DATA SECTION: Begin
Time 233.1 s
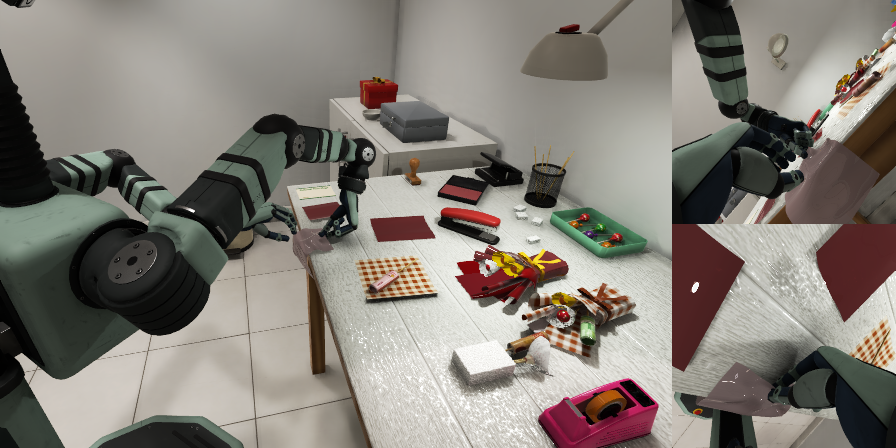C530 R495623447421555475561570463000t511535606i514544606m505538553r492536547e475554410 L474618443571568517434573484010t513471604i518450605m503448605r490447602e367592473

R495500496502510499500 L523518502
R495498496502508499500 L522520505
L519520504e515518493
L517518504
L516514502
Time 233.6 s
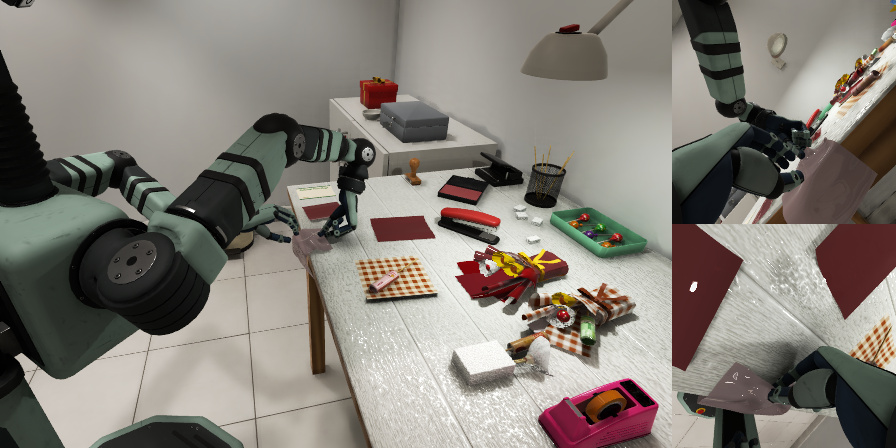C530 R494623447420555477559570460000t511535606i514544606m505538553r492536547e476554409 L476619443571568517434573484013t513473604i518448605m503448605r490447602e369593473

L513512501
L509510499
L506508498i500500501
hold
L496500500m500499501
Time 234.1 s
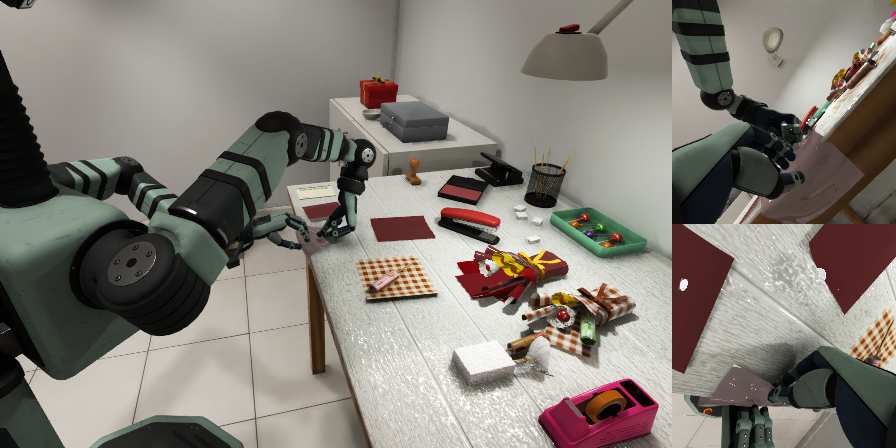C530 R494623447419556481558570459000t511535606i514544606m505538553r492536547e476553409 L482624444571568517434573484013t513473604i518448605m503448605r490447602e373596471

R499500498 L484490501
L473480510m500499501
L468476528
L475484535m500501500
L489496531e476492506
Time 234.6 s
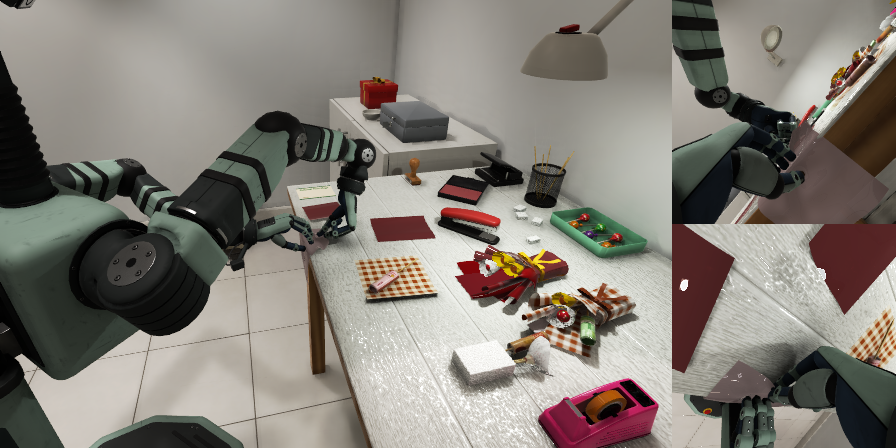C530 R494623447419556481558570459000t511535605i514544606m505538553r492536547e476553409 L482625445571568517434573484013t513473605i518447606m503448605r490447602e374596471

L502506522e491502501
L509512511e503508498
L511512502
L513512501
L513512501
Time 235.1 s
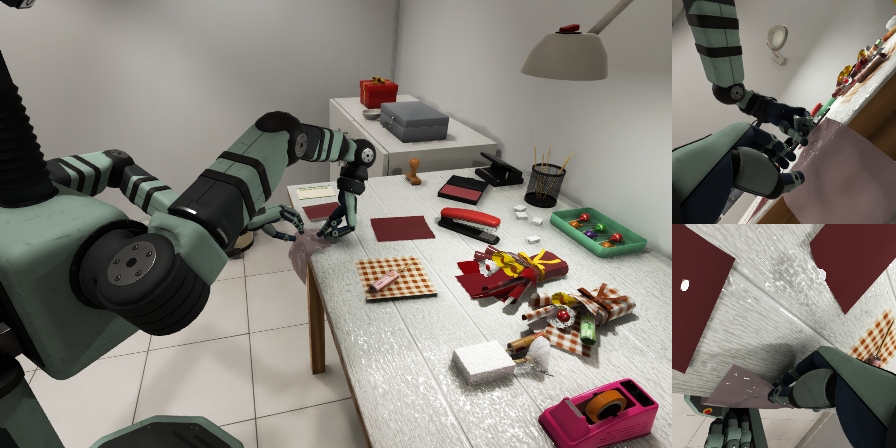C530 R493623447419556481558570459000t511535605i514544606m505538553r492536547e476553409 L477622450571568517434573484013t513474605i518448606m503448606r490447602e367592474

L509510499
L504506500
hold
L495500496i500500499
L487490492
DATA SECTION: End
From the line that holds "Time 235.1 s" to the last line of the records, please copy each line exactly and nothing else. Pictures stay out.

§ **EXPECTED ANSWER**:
Time 235.1 s
C530 R493623447419556481558570459000t511535605i514544606m505538553r492536547e476553409 L477622450571568517434573484013t513474605i518448606m503448606r490447602e367592474

L509510499
L504506500
hold
L495500496i500500499
L487490492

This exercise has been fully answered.